Selain hukum nuwo tuho, masyarakat lampung adat pepadun juga telah
memiliki hukum yang mengatur kehidupan mereka yang dikenal dengan istilah
piil pesenggiri. Piil pesenggiri merupakan pandangan hidup atau filsafah hidup
dari masyarakat suku lampung yang dijadikan sebagai landasan berpikir,
bertindak dan berperilaku oleh masyarakat lampung dimanapun mereka berada.

 Sistem Gelar adat


Masyarakat Lampung adat pepadun memiliki pengetahuan tentang pemberian
gelar adat yang sekaligus juga melambangkan status sosial. Status sosial dalam
masyarakat pepadun diperoleh melalui keturunan dari laki-laki tertua keluarga
tertua dan gelarnya diturunkan sampai ke generasi seterusnya.

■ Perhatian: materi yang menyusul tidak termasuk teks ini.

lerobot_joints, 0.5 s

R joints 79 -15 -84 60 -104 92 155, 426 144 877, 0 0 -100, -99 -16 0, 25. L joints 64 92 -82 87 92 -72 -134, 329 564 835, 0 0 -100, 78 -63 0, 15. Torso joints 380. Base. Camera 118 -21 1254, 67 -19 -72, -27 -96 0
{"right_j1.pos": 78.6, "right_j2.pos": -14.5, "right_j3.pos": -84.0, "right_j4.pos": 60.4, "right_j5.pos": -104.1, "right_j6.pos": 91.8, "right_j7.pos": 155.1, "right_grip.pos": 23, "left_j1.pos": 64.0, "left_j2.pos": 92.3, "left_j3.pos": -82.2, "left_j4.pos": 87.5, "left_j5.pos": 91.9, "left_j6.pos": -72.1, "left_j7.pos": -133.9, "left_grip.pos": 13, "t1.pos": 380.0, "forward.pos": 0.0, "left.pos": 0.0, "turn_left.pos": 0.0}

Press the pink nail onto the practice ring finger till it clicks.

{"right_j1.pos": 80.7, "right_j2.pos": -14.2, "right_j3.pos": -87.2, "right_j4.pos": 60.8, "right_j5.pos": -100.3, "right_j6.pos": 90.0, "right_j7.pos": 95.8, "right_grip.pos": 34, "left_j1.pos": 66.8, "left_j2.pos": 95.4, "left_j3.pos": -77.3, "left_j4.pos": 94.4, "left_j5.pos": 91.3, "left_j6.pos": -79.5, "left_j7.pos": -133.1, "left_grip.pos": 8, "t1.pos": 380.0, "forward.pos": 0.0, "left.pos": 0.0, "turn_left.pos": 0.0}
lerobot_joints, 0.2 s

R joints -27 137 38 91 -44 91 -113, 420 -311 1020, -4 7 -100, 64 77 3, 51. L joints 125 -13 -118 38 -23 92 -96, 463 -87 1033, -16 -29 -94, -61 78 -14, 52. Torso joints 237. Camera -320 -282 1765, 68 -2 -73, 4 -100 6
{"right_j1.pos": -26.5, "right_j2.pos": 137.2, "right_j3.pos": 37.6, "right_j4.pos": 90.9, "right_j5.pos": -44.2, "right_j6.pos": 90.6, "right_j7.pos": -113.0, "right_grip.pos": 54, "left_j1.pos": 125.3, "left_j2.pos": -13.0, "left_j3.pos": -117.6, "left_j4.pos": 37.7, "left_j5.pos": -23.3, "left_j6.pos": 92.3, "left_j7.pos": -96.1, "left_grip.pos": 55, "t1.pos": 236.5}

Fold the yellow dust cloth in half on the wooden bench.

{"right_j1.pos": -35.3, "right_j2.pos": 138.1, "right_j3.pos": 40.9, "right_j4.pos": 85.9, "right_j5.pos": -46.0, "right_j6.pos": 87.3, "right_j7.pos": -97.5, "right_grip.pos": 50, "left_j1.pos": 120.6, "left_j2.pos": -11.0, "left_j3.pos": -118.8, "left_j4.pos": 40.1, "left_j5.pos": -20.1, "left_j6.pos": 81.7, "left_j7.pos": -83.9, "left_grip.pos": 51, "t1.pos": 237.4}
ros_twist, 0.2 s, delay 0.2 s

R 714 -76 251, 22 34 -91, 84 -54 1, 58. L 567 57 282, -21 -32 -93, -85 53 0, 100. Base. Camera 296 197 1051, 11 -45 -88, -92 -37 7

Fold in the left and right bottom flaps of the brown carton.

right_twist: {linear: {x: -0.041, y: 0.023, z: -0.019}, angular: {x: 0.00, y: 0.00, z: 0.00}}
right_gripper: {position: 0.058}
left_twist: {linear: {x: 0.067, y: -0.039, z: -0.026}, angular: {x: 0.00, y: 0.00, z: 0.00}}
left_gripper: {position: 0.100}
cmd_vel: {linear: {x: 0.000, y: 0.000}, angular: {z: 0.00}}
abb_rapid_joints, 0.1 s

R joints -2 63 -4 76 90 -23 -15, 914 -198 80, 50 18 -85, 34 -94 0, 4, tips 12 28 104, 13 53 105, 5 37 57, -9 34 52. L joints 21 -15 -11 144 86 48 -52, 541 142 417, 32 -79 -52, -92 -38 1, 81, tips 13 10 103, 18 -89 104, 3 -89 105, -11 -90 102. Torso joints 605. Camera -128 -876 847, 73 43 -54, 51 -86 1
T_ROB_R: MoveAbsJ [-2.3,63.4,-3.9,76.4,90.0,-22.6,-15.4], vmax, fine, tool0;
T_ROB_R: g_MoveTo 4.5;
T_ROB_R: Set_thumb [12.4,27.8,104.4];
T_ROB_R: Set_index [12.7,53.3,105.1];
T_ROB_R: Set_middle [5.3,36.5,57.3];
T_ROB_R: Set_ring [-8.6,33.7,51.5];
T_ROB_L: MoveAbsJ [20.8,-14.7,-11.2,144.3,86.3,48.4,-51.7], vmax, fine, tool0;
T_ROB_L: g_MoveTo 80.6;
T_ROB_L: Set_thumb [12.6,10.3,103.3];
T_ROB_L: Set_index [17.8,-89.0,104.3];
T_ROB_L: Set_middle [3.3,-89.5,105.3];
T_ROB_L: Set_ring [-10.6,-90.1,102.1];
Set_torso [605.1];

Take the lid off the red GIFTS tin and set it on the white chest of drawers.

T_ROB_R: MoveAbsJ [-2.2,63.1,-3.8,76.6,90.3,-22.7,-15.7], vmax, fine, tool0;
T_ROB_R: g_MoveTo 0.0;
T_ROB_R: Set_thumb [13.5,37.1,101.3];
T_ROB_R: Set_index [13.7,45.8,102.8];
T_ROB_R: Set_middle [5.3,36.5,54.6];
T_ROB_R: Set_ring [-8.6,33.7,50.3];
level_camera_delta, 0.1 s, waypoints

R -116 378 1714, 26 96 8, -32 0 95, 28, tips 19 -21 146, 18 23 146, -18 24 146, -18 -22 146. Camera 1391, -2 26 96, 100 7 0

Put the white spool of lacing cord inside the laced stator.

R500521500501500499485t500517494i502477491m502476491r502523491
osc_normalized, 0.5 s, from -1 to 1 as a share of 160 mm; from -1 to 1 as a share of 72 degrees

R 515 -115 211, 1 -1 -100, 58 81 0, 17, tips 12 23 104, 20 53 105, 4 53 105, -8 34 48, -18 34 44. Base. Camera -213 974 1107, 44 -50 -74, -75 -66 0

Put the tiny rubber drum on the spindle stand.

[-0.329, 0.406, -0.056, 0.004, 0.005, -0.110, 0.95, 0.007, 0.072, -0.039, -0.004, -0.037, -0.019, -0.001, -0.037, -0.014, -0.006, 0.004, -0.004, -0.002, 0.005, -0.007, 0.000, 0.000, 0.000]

Akan tetapi, status
sosial tersebut juga tidak hanya diperoleh dari garis keturunan, karena setiap orang
juga memiliki peluang untuk memiliki status sosial tertentu, selama orang tersebut
dapat menyelenggarakan upacara adat Cakak Pepadun. Gelar atau status sosial
yang dapat diperoleh melalui Cakak Pepadun diantaranya gelar Suttan, Raja,
Pangeran, dan lain-lain.
Dalam upacara tersebut, anggota masyarakat yang ingin menaikkan statusnya
harus membayarkan sejumlah uang (“Dau”) dan memotong sejumlah kerbau.
Prosesi Cakak Pepadun ini diselenggarakan di “Rumah Sessat” dan dipimpin oleh
seorang Penyimbang atau pimpinan adat yang posisinya paling tinggi.